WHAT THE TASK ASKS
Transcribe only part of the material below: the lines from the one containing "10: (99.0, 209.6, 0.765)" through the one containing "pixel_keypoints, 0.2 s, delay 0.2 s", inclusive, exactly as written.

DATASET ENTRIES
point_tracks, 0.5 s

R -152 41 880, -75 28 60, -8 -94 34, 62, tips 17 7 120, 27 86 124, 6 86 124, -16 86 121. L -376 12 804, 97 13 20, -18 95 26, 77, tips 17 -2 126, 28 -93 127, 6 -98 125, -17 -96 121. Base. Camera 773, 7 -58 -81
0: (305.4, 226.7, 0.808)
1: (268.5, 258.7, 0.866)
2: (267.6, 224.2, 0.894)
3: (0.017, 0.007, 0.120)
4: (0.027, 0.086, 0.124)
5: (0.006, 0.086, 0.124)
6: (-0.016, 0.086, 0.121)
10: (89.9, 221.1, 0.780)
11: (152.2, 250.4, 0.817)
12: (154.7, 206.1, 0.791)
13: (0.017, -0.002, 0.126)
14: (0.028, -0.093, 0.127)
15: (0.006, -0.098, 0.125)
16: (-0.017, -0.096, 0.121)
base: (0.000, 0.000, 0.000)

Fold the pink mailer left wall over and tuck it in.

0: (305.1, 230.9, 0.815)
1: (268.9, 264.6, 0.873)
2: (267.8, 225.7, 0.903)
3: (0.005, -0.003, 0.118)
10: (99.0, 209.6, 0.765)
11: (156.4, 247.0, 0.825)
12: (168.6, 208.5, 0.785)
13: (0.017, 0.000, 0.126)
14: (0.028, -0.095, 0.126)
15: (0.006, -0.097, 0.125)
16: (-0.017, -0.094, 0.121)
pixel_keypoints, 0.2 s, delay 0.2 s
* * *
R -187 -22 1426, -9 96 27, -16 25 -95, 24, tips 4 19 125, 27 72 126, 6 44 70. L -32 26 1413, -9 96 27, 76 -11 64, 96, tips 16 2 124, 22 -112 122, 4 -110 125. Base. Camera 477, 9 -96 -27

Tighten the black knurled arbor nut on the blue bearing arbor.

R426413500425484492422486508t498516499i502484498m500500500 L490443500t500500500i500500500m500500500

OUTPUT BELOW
10: (99.0, 209.6, 0.765)
11: (156.4, 247.0, 0.825)
12: (168.6, 208.5, 0.785)
13: (0.017, 0.000, 0.126)
14: (0.028, -0.095, 0.126)
15: (0.006, -0.097, 0.125)
16: (-0.017, -0.094, 0.121)
pixel_keypoints, 0.2 s, delay 0.2 s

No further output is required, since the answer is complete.